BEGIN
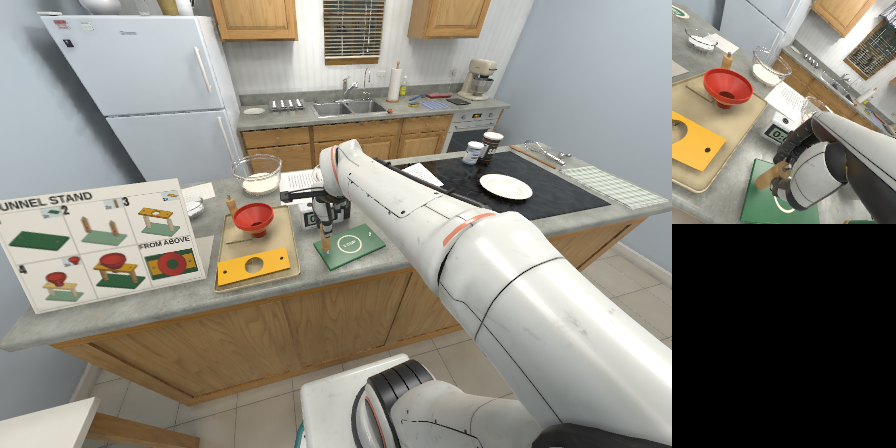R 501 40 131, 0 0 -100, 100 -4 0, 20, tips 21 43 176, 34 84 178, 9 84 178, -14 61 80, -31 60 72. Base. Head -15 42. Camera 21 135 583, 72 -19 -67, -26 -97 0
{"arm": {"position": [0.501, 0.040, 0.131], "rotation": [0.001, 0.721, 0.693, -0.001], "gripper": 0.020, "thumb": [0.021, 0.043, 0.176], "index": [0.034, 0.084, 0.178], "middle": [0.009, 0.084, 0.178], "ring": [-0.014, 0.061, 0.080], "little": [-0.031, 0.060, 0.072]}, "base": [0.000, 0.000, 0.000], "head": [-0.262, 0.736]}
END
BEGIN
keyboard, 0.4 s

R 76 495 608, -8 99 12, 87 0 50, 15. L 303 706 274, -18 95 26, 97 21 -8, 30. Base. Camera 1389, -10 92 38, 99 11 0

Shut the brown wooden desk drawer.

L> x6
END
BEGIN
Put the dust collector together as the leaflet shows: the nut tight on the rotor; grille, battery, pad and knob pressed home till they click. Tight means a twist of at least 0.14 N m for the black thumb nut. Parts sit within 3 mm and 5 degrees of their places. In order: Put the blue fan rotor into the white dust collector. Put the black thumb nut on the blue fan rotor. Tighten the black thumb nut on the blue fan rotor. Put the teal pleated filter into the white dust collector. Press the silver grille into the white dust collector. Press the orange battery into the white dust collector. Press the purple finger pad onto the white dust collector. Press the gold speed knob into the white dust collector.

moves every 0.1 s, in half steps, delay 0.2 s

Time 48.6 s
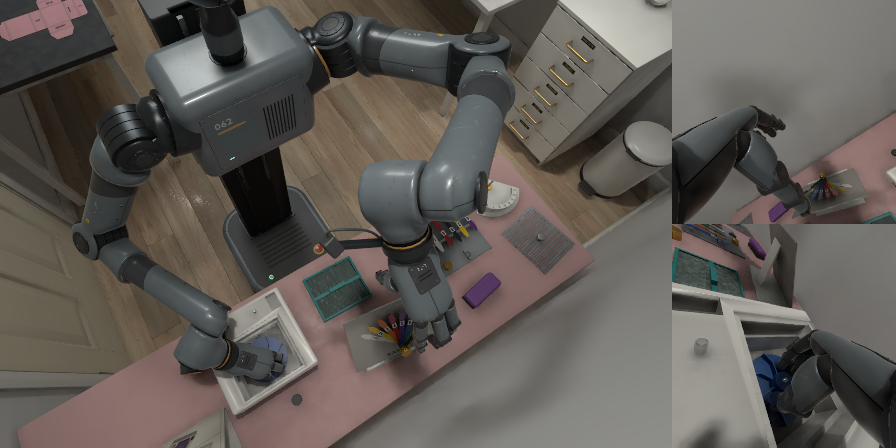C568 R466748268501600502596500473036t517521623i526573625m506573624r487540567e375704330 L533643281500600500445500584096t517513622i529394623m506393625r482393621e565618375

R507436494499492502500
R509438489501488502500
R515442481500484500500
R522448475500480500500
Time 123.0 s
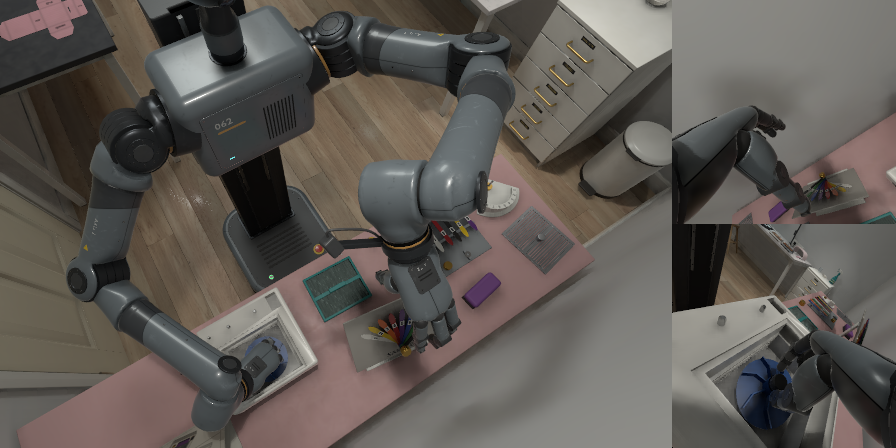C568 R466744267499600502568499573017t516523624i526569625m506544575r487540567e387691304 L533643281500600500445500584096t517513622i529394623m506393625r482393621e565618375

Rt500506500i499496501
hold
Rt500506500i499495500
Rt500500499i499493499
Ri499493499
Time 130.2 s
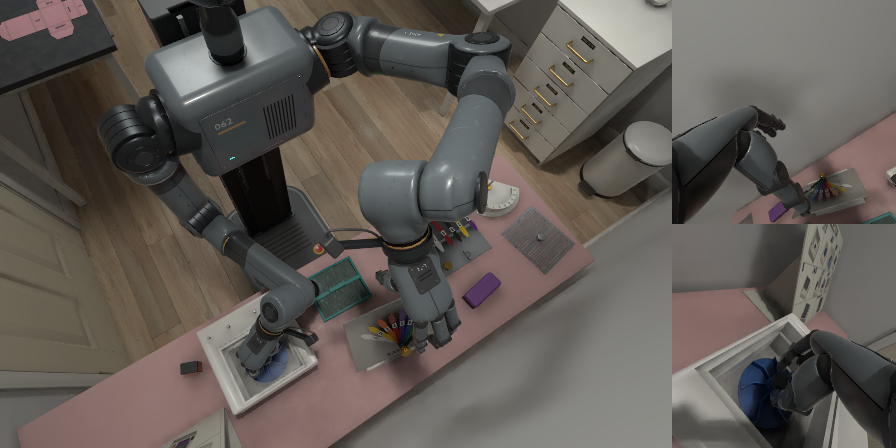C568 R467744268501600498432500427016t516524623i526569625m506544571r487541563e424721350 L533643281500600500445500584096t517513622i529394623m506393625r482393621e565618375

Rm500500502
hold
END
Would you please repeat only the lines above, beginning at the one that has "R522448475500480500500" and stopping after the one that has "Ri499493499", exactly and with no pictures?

R522448475500480500500
Time 123.0 s
C568 R466744267499600502568499573017t516523624i526569625m506544575r487540567e387691304 L533643281500600500445500584096t517513622i529394623m506393625r482393621e565618375

Rt500506500i499496501
hold
Rt500506500i499495500
Rt500500499i499493499
Ri499493499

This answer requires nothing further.